Lies:       I know you want to tell someone. It’s natural. It’s a natural reaction to a natural action that several normal people have taken and worked through. It’s normal. So just work through it like everyone else.
Truth:    Normal? It’s normal to lie to your fiancé on a daily basis? Well that’s a new one. See I thought that normal people, healthy people, people who are in love were honest with each other - But that just me.
Ryan:     Dad, do you lie to mom? I don’t mean like, little things. I mean – do you ever lie to mom? Yeah I didn’t think so.
Lies:       Look, you love her right? You know what’s gonna happen if you tell her? You’re gonna break her heart. You know how much she’s gonna cry? Don’t break her heart. You love her too much.
Truth:    If you love her then you’ll accept the fact that you’ve already hurt her - That the damage is already done. And every day you sit here and lie, you twist that dagger a little more. So make this a break up instead of a divorce – or a custody battle.
Ryan:     Dad, I need you to tell me that Ashley and I will not work out.
Lies:       Whoa whoa whoa what are you doing? You will not fuck this up. You stop right now.
Ryan:     Dad, I need you to tell me before I change my mind.

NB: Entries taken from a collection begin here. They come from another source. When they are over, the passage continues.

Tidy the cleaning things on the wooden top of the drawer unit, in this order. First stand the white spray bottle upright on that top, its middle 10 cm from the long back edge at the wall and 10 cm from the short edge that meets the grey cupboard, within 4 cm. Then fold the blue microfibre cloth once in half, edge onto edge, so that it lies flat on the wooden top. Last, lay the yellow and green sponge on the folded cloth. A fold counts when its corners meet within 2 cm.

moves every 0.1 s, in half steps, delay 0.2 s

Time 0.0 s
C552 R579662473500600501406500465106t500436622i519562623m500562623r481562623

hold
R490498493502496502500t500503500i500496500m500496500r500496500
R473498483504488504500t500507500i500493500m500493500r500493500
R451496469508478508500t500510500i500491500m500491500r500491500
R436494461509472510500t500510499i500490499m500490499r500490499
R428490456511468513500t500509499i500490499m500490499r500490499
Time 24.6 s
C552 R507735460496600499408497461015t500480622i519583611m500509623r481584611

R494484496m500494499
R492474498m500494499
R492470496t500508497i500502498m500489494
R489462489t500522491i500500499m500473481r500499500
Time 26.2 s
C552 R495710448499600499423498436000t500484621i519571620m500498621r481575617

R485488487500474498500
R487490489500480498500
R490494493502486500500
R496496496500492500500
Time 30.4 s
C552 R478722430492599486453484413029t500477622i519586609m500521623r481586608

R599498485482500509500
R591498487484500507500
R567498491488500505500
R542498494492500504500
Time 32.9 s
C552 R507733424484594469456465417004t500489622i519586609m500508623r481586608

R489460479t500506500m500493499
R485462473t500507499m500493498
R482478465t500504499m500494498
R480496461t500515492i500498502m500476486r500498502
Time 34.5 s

Lies:       Do you realize what you’re doing? If you tell him you will never marry her. It’s over. Game Over. She is your soul mate. If you don’t marry her, you will never be happy.
Truth:    Ryan, you’ll never be happy until you’re honest with yourself, and everyone else. Now I know you don’t have the courage to tell her, but you do have the courage to tell your dad and once he knows, courage won’t be a factor and you’ll have to tell her.  I know you want to do it. So do it.
Ryan:     I know you don’t understand this Dad. But as soon as I tell you we are done. Ashley and I are done. Wedding done. And I want to tell you but I can’t do this by myself and I know you don’t want to promise me something that you can’t control but just trust me and do what I need you to do so I can tell you.
Lies:       Listen, before you do this – Think about what you’re giving up. The perfect girl, the perfect plan, the perfect life.
Truth:    Ryan, there is nothing perfect about waking up next to a wife that you lie to every day for the rest of your life.
Ryan:     Dad, if you love me, tell me that Ashley and I will not work out.
Me:        And he told me.
                And I told him.
                And I told her.
                And I took in the first breath of Honest Air I had tasted in two years.
                And I’ll never forget how sweet it was. 

1 comment:

  1. Speechless. Thank you for making me realize how brave you were in your honesty. You saved her. For that, I'm thankful. Please know that she's happy...I see it in her eyes, I hear it in her voice, I feel it in her presence. Take care, Ry-tard!